You may have seen the movie, The Soloist, starring Jamie Foxx as Nathaniel Ayers, a gifted musician and schizophrenic street person who is discovered - and helped - by an L.A. reporter.  The story has a happy ending, but for thousands of people, the outcome is drastically different; they merely fall through the cracks of a broken system and an oblivious society.  

There is an alarming increase in the number of people with mental illness living on the streets or winding up in jail.  In fact, the jails have been decried as the new asylums for our country.  Paula Rios-Menter, Vice President of Psychosocial Services at Pinon Management points to the lack of funding or attention given to mental health.  Our community mental health services are inadequate to help people in a timely manner at a reasonable cost to the patient.  In many cases, people want immediate relief from their condition, but often can't be seen for two or three months, or they can't afford either the treatment drugs, or their insurance doesn't pay for enough doctor visits.  Sadly, it's easier for them to get drugs or alcohol than proper treatment. They self-medicate.  Street drugs can worsen their condition, making it more likely for them to end up on the streets or go to jail for minor crimes, such as disturbing the peace, or for more serious ones, like assault or theft. Without proper diagnosis, they get caught in a revolving jail door that boots them out on the street.  Arapahoe County jail alone sees 1100-1200 inmates per day.  Of those, an estimated 22% are there because the real problem is that they simply have a mental illness.  

Several judicial staff decided to do something about it.  The Honorable William Blair Sylvester of the 18th Judicial Court started the dialogue. Arapahoe County Sheriff Grayson Robinson came up with intervention methods that identified inmates with issues to separate them out of the judicial system and to deal with them before they broke any laws.  Gina K. Shimeall spearheaded the planning and implementation of what became, in 2009, the Mental Health Court.  They call it therapeutic jurisprudence.  By cross-collaborating with different agencies and providing case management and treatment to identified inmates, the Mental Health Court is working to break the cycle of incarceration and get people the help they really need.

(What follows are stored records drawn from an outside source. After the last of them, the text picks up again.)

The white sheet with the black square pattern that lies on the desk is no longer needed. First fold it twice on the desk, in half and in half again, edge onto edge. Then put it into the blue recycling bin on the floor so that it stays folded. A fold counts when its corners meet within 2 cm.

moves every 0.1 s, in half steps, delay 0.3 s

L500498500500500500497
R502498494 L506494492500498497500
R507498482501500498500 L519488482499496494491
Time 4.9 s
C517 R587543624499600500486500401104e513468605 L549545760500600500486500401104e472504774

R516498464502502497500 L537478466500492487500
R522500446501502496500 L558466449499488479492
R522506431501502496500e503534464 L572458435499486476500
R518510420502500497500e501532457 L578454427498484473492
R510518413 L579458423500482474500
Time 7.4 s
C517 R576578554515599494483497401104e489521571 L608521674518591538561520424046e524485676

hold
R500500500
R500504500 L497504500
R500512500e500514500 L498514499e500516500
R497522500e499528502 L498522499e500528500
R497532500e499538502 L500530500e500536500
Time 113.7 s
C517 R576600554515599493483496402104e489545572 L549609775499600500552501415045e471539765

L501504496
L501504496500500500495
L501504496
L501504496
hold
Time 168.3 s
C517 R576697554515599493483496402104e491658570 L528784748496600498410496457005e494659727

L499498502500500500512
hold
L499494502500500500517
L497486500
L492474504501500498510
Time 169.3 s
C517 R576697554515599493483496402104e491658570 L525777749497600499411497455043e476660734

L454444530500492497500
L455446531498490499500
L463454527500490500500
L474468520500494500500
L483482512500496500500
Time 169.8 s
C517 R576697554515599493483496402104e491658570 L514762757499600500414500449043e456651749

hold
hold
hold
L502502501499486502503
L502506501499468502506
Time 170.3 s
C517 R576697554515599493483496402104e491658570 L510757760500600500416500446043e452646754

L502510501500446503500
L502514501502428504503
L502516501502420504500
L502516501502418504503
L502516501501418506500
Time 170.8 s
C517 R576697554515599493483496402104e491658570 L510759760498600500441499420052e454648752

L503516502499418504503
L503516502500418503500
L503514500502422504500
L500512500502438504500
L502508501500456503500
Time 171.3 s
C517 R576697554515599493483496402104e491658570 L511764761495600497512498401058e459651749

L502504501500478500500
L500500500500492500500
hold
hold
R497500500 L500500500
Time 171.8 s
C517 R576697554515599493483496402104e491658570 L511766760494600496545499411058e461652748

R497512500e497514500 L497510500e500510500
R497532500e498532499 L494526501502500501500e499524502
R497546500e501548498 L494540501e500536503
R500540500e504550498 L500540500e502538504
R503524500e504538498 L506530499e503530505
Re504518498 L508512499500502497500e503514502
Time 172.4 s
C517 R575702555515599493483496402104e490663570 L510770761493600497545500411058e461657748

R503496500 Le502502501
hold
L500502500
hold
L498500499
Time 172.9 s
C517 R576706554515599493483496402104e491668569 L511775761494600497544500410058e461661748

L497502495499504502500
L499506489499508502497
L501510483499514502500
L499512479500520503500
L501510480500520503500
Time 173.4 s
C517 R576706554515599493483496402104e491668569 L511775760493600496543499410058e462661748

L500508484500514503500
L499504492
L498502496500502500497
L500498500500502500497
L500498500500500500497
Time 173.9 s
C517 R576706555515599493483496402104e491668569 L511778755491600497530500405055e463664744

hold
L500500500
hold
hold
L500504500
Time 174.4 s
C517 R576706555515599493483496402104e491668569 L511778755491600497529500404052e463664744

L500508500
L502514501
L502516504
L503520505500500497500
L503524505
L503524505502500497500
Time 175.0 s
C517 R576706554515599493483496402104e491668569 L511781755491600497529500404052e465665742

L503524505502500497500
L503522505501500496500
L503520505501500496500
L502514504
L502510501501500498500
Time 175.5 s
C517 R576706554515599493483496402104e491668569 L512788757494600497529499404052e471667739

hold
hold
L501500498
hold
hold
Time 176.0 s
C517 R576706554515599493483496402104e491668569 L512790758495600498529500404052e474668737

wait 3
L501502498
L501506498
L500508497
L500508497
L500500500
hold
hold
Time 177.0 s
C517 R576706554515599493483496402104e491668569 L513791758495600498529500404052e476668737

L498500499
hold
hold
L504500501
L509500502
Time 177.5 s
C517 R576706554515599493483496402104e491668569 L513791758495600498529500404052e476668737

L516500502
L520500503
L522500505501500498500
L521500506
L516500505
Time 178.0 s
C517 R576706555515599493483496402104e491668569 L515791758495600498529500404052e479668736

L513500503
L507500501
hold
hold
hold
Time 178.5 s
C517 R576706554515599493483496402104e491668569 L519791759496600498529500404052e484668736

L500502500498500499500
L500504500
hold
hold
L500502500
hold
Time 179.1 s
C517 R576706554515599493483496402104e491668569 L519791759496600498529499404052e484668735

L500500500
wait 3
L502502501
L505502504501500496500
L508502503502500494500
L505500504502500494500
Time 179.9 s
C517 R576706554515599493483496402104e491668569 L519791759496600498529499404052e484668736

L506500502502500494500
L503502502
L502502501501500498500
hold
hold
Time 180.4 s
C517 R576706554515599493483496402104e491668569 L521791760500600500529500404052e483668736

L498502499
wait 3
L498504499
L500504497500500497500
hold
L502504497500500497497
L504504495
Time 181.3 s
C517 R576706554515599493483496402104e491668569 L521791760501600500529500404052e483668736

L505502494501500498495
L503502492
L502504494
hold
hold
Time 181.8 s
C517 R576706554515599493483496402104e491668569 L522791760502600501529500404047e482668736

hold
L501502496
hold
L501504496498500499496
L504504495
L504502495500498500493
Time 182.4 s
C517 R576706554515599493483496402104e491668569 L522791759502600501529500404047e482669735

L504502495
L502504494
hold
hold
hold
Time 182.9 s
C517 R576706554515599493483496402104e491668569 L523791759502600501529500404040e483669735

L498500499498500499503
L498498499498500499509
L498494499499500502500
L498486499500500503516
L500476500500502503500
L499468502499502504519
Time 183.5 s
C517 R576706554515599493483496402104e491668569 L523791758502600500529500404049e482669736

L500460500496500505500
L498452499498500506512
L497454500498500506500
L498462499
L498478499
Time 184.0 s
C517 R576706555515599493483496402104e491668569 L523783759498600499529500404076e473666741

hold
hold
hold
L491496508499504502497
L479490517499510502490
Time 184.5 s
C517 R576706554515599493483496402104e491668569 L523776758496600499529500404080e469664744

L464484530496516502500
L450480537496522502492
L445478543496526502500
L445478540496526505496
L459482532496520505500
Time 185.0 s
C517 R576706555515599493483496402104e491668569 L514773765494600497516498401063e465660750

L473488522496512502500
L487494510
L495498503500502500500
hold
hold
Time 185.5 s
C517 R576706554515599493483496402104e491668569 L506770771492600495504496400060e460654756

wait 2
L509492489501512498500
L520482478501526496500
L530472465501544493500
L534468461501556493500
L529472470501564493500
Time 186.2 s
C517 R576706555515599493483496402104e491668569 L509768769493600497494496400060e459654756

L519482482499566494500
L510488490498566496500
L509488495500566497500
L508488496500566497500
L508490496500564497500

On Thursday, May 13, proponents and participating agencies of the Mental Health Court gathered for the Arapahoe/Douglas Mental Health Network's annual benefit luncheon to present Judge Sylvester with the Distinguished Service Award and Ms. Shimeall with the Community Hero Award.

Guests were able to meet keynote speaker, Jennifer Ayers-Moore, sister to Nathaniel Ayers and founder and chair of the Nathaniel Anthony Ayers Foundation, which supports art programs at organizations that serve the mentally ill.  For families who have a member that may be suffering, she advises them to remain non-judgmental and to advocate for them to get them help.  For her brother, perhaps the greatest thing to come out of the movie was a sense of acceptance, and finally being a part of society.  Nathaniel told her that he was excited to have people to talk to now.  For others living with mental illness, that disconnection from others can make their symptoms worse.  Jennifer applauded ADMHN for the critical support they offer both families and patients.  "It takes a committed person to work with someone who has a mental illness," she said.